W każdym z nas drzemie bezlitosny sędzia, gotowy zmiażdżyć innych radykalnym osądem i wyrokiem. Człowiek osądza, daje wyrok. Może nawet myśli, że jest to podstawowe prawo człowieka, którego można używać bez ograniczeń. Wiemy dobrze, że nasze sądy nie są sprawiedliwe, uzasadnione, przemyślane. Człowiek uzurpuje sobie dziś prawo do bezlitosnego sądu.

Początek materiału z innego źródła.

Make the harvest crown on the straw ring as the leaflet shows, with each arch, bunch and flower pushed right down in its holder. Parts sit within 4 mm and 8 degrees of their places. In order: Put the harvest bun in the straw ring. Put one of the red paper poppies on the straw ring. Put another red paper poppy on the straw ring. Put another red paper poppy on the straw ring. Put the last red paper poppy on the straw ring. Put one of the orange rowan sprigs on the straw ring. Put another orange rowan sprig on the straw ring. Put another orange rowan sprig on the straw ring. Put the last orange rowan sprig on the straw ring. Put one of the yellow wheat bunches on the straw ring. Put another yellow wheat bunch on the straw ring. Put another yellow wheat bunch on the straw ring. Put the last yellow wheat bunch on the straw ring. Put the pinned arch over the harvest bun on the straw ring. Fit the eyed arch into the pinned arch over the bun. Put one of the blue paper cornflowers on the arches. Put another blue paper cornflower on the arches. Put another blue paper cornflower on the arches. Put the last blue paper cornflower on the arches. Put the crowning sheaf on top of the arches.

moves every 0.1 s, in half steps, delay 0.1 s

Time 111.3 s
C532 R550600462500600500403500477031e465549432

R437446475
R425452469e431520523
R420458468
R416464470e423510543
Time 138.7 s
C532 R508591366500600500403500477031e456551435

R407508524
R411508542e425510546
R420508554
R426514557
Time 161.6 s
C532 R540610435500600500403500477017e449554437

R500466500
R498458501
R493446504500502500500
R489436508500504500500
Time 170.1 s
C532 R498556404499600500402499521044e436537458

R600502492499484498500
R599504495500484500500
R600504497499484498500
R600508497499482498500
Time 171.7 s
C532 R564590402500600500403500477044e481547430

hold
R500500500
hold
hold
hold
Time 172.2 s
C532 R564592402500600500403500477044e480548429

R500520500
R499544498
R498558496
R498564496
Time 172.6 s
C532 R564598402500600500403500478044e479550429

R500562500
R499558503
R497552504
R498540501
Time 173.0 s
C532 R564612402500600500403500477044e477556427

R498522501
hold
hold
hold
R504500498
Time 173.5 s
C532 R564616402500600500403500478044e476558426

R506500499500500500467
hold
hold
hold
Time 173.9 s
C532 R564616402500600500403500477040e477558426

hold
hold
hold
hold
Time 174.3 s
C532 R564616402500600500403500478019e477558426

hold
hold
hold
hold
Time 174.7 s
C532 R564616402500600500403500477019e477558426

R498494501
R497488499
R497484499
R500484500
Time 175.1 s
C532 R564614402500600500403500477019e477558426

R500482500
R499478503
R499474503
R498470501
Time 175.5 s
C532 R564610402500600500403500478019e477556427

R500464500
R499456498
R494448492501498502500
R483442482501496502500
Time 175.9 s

Ale przy tej stacji mamy też drugie oblicze człowieka. Oto osądzony jest także człowiek. Oblicze tego, który wyrok przyjmuje. Spokojnie i bez buntu. Jakby na przekór całej opinii publicznej dowodząc, że prawdziwszym obliczem człowieka jest oblicze skazańca niż sędziego.

Człowiekowi zdarza się być sędzią, zdarza się też być skazańcem. Wielkość człowieka mierzy się jednak godnością przyjmowania wyroków, a nie ostrością sądu. Im mniejszy człowiek, tym ostrzej i groźniej sądzi, surowsze wydaje wyroki.

Módlmy się za wszystkich osądzających. Osądzonych.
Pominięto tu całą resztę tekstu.